Artigo de André Carvalho, coordenador de nossa área de Contencioso Cível e Resolução de Conflitos, é publicado no site JOTA.

No texto, André fala sobre os impactos da pandemia no setor de seguros no Brasil. Confira:

Artigo de André Carvalho, coordenador de nossa área de Contencioso Cível e Resolução de Conflitos, é publicado no site JOTA.

   A essa altura, já é sabido por todos os racionais que coabitam esse globo que o novo coronavírus se chama Sars-Cov-2 e a doença que ele causa é a Covid-19 (acrônimo para os termos corona-vírus-doença-2019), a qual pode provocar grandes danos ao sistema respiratório e aos pulmões de pacientes infectados. Em casos mais graves da Covid-19, até aqui identificados em maior escala nas pessoas com idade avançada (grupo de risco), a síndrome respiratória pode levar a morte, pois não há ainda um tratamento farmacológico para a doença, conquanto o corpo humano possua mecanismos próprios para lutar contra a infecção.

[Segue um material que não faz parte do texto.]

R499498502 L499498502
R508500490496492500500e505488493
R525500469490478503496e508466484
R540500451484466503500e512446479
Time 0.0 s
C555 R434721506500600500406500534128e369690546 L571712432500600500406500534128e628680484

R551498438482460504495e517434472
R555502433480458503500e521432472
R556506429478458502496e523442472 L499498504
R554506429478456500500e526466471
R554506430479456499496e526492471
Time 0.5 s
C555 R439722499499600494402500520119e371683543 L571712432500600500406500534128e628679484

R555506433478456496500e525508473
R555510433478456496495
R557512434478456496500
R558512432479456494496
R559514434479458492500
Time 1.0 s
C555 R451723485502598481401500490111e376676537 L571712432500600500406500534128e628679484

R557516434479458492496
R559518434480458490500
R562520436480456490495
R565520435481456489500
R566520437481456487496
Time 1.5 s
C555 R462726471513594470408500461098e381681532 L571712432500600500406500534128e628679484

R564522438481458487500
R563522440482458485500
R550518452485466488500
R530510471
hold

   Tal crise sanitária mundial tem causado uma mudança drástica no status quo de todas as linhas de negócios existentes, desde os segmentos alimentício e artístico até os setores energético e de construção civil, passando pelas indústrias têxtil e tecnológica, sem perder de vista os serviços educacionais e eventos esportivos, para citar apenas alguns exemplos. Mas qual é o impacto causado pela pandemia no mercado securitário, cuja matéria prima é justamente a álea? Por falar em risco, se estima que as perdas financeiras da B3 devido ao coronavírus foram de até R$ 1 trilhão em apenas duas semanas, sendo impossível precisar ou mesmo prever algo a respeito no setor de seguros.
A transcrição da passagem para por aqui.